Virtual Private LAN Service (VPLS) is a VPN technology that enables Ethernet multipoint services (EMSs) over a packet-switched network infrastructure. VPN users receive an emulated LAN segment that offers a Layer 2 broadcast domain. The end user perceives the service as a virtual private Ethernet switch that forwards frames to their respective destinations within the VPN.
Ethernet is the technology of choice for LANs due to its relative low cost and simplicity. Ethernet has also gained recent popularity as a metropolitan area network (MAN or metro) technology.
A multipoint technology allows a user to reach multiple destinations through a single physical or logical connection. This requires the network to make a forwarding decision based on the destination of the packet. Within the context of VPLS, this means that the network makes a forwarding decision based on the destination MAC address of the Ethernet frame. A multipoint service is attractive because fewer connections are required to achieve full connectivity between multiple points. An equivalent level of connectivity based on a point-to-point technology requires a much larger number of connections or the use of suboptimal packet forwarding.
In its simplest form, a VPLS consists of several sites connected to provider edge devices implementing the emulated LAN service. These provider edge devices make the forwarding decisions between sites and encapsulate the Ethernet frames across a packet-switched network using a virtual circuit or pseudowire. A virtual switching instance (VSI) is used at each provider edge to implement the forwarding decisions of each VPLS. The provider edges use a full mesh of Ethernet-emulated circuits (or pseudowires) to forward the Ethernet frames between provider edges.
One security flag is that the broadcast/multicast packet replication occurs in the backbone (PE), and this factor could be high?for example greater than 10 or 20 depending on the number of PEs involved in the VPN. Therefore, what may appear "reasonable" at the U-PE and local loop could have a DoS impact on the backbone itself. This is a deployment planning matter that the network architect should be cognizant of.

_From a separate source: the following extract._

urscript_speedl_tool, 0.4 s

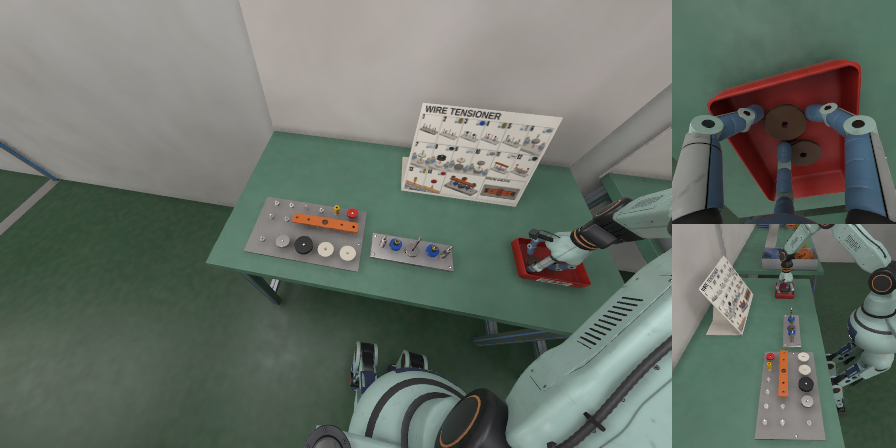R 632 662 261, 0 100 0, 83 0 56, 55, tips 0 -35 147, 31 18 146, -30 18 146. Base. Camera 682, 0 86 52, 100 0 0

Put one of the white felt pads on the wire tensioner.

VPLS uses a Layer 2 architecture to offer multipoint Ethernet VPNs that connect multiple sites over a metropolitan area network (MAN) or WAN. Other technologies also enable Ethernet across the WAN, including Ethernet over MPLS, Ethernet over Layer 2 Tunneling Protocol Version 3 (L2TPv3), Ethernet over SONET/SDH, and Ethernet Bridging over Any Transport over MPLS (AToM). Even though most VPLS sites are expected to connect via Ethernet, they may connect using other Layer 2 technologies (ATM, Frame Relay, or Point-to-Point Protocol [PPP], for example). Sites connecting with non-Ethernet links exchange packets with the provider edge using a bridged encapsulation. The configuration requirements on the customer edge device are similar to the requirements for Ethernet interworking in point-to-point Layer 2 services.
This section is specific to multipoint constructs. VPLS is designed for applications that require multipoint or broadcast access. Using established VPLS, service providers can create a Layer 2 "virtual switch" over an MPLS core to establish a distributed network access point (NAP). The NAP permits transparent private peering between multiple service providers (SPs) and delivers connections to multiple sites within a specific metro region.
SP-to-SP VPLS can be supported using either Border Gateway Protocol (BGP) or Label Distribution Protocol (LDP). LDP provides more granular control of communication and quality of service between VPLS nodes, more control per node, and is a consistent signaling option to support MPLS, VPLS, or VPWS, whereas BGP communicates the same information to all nodes participating in a VPLS. The hierarchical VPLS architecture includes customer edge devises connected to provider edge routers that aggregate VPLS traffic before it reaches the network provider edge routers, where the VPLS forwarding occurs. In summary, key VPLS architectural attributes include the use of BGP or RADIUS for discovery membership and the use of LDP to establish pseudowires per broadcast domain instance.